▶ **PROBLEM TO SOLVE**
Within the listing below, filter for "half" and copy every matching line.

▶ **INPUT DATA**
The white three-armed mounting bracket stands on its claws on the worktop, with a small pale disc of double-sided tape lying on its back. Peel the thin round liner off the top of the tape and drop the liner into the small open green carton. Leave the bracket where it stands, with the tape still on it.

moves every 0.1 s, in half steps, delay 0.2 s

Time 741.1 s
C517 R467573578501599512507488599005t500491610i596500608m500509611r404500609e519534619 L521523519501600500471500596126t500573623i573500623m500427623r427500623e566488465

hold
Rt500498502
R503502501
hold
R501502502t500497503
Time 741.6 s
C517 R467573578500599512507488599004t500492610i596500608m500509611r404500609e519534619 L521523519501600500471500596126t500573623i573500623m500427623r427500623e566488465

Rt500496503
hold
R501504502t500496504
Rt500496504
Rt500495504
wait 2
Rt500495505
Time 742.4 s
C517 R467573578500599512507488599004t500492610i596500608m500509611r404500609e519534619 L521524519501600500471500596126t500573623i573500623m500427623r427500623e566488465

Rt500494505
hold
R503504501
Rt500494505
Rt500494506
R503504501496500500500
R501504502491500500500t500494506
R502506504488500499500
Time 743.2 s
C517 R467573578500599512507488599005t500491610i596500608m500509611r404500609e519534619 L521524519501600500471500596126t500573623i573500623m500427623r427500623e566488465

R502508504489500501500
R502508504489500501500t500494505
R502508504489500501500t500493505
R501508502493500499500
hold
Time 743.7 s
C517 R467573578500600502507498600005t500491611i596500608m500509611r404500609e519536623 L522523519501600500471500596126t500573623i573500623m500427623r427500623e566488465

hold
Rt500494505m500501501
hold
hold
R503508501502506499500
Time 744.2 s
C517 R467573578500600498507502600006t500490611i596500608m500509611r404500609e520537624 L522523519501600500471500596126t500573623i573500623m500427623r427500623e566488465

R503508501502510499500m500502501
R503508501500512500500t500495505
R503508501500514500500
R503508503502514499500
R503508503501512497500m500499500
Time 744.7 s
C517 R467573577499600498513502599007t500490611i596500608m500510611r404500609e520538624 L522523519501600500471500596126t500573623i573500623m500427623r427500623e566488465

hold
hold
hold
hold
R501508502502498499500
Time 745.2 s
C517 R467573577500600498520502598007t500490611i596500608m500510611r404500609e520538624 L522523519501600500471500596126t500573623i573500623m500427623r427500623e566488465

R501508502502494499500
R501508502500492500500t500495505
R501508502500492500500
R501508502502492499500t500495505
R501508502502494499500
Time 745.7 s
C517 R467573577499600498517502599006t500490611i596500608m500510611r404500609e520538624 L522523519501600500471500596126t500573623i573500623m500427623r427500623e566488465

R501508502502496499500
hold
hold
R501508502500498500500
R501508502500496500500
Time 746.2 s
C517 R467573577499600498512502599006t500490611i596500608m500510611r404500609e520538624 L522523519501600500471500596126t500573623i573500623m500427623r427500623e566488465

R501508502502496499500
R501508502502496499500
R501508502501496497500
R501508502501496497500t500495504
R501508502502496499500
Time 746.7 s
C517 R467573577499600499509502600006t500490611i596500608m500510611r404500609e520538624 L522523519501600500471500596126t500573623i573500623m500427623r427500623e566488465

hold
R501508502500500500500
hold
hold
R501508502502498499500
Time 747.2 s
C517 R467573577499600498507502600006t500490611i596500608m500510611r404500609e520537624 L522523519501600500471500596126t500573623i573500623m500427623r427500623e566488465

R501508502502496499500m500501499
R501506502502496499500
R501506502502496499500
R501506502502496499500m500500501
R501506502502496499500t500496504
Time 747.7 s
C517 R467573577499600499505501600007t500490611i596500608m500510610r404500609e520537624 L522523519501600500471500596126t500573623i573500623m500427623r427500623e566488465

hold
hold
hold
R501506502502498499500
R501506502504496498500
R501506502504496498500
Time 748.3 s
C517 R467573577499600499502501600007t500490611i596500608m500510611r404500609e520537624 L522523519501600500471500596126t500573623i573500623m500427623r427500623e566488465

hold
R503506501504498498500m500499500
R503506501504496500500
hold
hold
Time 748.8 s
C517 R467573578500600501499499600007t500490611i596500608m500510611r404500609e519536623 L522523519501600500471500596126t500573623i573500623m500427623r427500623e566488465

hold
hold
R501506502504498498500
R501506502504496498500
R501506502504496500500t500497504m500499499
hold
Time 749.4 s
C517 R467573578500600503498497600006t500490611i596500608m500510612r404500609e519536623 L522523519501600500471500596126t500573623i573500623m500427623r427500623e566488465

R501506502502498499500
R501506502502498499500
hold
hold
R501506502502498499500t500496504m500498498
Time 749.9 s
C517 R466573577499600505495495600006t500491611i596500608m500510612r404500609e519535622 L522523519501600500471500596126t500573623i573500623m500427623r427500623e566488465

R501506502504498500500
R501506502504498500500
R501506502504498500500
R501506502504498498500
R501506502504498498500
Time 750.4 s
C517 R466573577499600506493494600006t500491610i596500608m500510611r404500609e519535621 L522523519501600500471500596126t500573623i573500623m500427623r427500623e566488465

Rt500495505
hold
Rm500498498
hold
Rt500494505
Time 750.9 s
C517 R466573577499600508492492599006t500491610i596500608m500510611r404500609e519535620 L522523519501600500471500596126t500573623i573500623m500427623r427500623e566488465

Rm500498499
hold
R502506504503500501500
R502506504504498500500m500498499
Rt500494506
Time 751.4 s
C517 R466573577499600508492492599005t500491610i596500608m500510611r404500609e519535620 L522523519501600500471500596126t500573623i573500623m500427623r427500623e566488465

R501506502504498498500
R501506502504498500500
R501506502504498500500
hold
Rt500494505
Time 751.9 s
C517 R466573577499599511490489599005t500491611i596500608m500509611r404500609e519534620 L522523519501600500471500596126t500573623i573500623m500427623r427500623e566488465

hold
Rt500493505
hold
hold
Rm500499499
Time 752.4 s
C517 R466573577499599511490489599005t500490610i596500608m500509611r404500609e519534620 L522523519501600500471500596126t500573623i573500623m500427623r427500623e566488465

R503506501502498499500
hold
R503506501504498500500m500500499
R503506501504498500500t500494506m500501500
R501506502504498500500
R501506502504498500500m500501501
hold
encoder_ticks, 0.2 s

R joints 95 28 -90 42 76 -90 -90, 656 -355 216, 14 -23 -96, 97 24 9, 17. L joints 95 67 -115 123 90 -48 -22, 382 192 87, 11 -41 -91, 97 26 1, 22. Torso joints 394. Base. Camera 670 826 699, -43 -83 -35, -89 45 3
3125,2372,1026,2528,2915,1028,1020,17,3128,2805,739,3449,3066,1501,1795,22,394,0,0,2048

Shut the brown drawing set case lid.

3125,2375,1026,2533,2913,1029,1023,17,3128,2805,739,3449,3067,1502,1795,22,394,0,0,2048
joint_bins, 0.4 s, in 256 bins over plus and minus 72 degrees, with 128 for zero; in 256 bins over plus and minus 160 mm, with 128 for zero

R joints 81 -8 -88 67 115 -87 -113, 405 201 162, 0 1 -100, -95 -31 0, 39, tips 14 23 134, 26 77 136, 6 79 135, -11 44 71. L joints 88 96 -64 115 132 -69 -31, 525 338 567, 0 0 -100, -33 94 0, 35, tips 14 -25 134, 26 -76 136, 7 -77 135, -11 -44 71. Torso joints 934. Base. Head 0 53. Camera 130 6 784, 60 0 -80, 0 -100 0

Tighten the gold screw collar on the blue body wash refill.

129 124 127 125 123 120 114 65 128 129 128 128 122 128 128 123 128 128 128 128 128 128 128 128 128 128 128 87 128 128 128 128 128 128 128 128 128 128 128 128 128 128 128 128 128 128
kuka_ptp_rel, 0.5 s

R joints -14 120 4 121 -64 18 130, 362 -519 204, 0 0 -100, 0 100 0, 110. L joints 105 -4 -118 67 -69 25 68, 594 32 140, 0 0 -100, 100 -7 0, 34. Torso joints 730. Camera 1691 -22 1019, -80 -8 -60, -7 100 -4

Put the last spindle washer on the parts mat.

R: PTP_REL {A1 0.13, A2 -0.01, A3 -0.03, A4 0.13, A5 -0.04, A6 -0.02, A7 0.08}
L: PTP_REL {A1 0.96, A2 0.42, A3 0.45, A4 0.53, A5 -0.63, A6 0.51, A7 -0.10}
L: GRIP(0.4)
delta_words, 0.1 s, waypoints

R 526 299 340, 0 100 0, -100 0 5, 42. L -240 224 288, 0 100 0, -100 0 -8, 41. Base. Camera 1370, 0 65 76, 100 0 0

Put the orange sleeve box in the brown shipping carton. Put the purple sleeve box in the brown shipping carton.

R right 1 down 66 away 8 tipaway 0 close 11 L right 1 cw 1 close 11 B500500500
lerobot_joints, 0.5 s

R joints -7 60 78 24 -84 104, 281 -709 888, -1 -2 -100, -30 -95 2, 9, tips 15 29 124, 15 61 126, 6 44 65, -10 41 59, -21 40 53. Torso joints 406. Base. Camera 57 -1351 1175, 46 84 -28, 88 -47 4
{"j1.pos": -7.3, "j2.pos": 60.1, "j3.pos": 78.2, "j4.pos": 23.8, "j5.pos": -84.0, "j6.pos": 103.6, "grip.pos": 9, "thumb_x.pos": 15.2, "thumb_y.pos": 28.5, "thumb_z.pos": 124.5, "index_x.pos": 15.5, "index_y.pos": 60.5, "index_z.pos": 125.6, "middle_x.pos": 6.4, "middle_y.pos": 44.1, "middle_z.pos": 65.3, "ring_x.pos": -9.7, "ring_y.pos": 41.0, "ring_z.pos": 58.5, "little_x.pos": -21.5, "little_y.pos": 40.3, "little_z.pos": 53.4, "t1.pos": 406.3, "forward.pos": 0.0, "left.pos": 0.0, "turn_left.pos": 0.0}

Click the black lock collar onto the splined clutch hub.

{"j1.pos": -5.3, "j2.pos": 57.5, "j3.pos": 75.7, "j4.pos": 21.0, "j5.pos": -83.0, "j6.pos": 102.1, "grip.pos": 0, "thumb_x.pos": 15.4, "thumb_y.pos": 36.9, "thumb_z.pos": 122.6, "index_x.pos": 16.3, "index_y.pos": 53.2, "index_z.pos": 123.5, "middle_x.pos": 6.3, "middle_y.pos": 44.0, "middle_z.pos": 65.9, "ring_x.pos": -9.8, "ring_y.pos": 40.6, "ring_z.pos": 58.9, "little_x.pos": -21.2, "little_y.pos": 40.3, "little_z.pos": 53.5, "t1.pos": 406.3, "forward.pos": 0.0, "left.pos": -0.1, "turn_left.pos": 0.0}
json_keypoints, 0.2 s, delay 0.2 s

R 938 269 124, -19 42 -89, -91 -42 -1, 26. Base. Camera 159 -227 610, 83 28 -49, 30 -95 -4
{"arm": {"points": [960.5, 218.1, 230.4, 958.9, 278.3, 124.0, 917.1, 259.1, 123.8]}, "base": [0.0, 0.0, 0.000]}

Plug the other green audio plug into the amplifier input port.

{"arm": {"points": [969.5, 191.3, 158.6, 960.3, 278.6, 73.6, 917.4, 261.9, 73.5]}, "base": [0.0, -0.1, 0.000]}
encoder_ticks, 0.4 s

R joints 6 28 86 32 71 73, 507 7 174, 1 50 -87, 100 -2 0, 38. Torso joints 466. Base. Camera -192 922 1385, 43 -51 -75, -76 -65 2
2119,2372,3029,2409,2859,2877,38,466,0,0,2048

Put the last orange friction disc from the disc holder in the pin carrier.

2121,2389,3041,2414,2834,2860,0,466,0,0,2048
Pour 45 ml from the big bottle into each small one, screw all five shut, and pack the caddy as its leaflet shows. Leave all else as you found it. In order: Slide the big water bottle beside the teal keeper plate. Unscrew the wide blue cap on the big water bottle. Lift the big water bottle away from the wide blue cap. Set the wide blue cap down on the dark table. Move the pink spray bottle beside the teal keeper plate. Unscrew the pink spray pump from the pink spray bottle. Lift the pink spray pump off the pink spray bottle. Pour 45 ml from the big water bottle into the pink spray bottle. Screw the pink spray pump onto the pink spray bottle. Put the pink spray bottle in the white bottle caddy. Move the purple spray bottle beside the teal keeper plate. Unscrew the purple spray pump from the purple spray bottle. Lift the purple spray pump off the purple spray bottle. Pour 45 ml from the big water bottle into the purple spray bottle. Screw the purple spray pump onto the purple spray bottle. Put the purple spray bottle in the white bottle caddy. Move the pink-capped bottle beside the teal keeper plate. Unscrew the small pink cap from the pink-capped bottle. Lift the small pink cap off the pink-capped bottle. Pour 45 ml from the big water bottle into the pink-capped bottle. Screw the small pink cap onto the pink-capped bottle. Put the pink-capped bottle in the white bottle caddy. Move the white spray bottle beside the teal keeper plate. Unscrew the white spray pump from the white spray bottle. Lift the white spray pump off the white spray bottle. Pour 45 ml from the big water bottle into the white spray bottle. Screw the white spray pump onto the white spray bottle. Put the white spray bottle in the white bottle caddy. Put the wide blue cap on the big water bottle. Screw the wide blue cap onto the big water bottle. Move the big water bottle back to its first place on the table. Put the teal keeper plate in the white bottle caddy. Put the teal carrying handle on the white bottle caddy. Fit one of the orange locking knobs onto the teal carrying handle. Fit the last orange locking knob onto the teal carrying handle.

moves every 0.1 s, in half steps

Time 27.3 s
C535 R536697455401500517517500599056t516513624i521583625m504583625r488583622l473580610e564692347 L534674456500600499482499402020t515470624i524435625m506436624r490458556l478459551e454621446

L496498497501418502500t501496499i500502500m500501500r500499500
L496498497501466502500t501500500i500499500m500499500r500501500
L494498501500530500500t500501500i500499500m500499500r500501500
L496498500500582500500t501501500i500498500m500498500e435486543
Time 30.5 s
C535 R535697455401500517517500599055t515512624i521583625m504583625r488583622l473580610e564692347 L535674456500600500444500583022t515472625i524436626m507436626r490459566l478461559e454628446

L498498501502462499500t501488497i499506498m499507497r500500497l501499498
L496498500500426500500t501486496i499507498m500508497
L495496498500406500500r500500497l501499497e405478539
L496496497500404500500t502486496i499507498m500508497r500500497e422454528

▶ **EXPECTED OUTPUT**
moves every 0.1 s, in half steps, delay 0.2 s
moves every 0.1 s, in half steps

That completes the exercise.